Kemal Kılıçdaroğlu’nun ‘hiç kimse Atatürk’ün şu sözünü unutmasın’ cümlesinden sonra devamını getirmekte zorlanması her ne kadar dalga konusu olsa da aslında bu durum günümüzde makale hatta tez konusu olabilecek bir problemin varlığına işaret ediyor. CHP’de siyaset yapanlar veya günümüzde CHP’ye oy veren insanların “Atatürkçüyüz” söyleminin içeriğine gerçek anlamda sahip olduklarını kabul edebilir miyiz?

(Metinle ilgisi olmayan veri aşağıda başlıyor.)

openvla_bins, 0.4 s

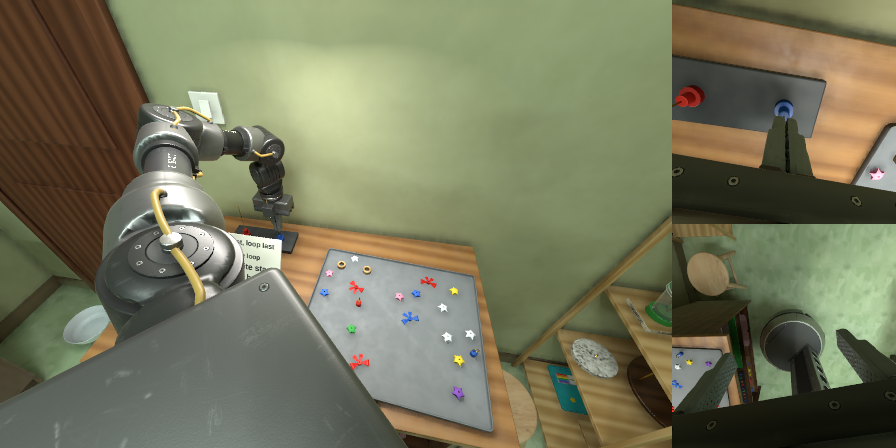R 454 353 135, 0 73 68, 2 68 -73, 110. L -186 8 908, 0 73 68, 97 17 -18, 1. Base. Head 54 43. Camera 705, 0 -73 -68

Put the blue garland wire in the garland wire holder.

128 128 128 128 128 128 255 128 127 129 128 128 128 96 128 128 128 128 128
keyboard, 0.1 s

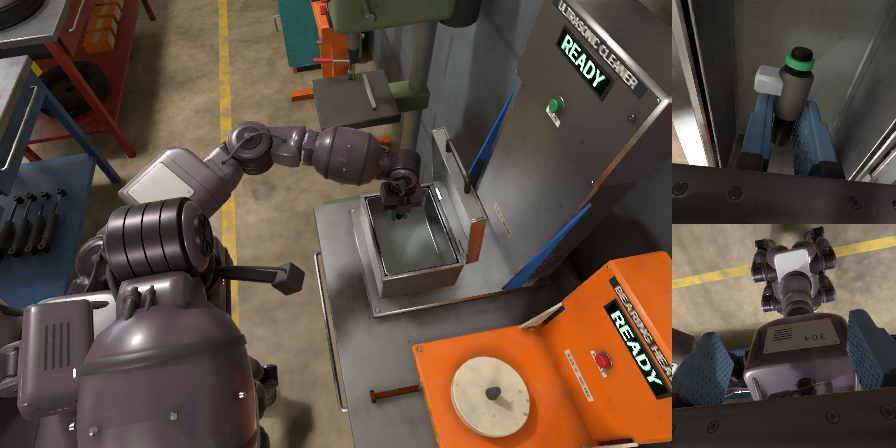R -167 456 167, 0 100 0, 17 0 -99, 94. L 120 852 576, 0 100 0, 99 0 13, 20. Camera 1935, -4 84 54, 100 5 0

Cumhuriyetin hangi şartlarda kurulduğunu? Kuruluş döneminde Atatürk’ün mücadelesine destek veren silah arkadaşlarının kimler olduğunu? CHP’nin tüzüğüne altı okun partiye hangi yönetici tarafından dâhil edildiğini biliyorlar mı? Bunun yanında Nutuk adlı eserin içeriğinde ne var? Atatürk bu eserde nelerden bahsetmiş?
Merak etmiyor değilim.
Ağzını her açtığında konuşmasının başına Atatürk’ün ismini koyan bir kesimin yukarıdaki konularda ne kadar bilgi sahibi olduğunu sorgulamanın gerekliliği çok önemli. Gerçek anlamda sahip olmadığı bilgiye sahipmiş gibi görünmenin ‘Atatürkçülük kavramına ve gerçekte Atatürk’e’ zarar verdiğini düşünmek yanlış olmasa gerek.
Özellikle biz Atatürkçüyüz diyen gençlerin ‘Kemal Atatürk’ dövmelerinin yanında Atatürk amblemli araç gereçleri kullanmaktan öte ne gibi bir içeriğe sahipler bu durum da bir merak konusu.
Aynı durum muhafazakâr kesimin içinde de yaşanmıyor değil. Ben Müslümanım veya muhafazakârım diyen kesimlerin kendi dini vecibelerini ne kadar bildikleri? Muhafazakârlığın anlamının ne olduğunu? Müslümanlık ile muhafazakârlık kavramı arasındaki farkı, bu kavramların Türkiye’deki tarihi sürecinin nasıl şekillendiğini bildiklerinden çok emin değilim.
Peki, ideoloji veya inanç bahsinde görünürde donanımlı ama gerçekte öyle olmayan bir milletin inandığı veya savunduğu değerlerin doğruluğuna sahip olmaması bir tehlike değil mi? Özellikle bu tehlike siyaset ve ülke yönetimi açısından gelecekte uzlaşma kültüründen ziyade kutuplaşma kültürünü desteklemez mi?
Sorunun çözüme kavuşması için konu eğitime gelecek, bu çok net! Eğitime geldiğinde bu sefer işin içine öğretmenler girecek! Peki, öğretmenler bu konuda ne kadar objektif bilgilere sahip?
Millet olarak aynı görüşte olmak zorunda değiliz ama savunduğumuz ideoloji ve inançların gerçek bilgilerine sahip olmak zorundayız. Bu zorunluluk sayesinde kültürel çeşitliliği sahip demokratik bir millet olabileceğiz.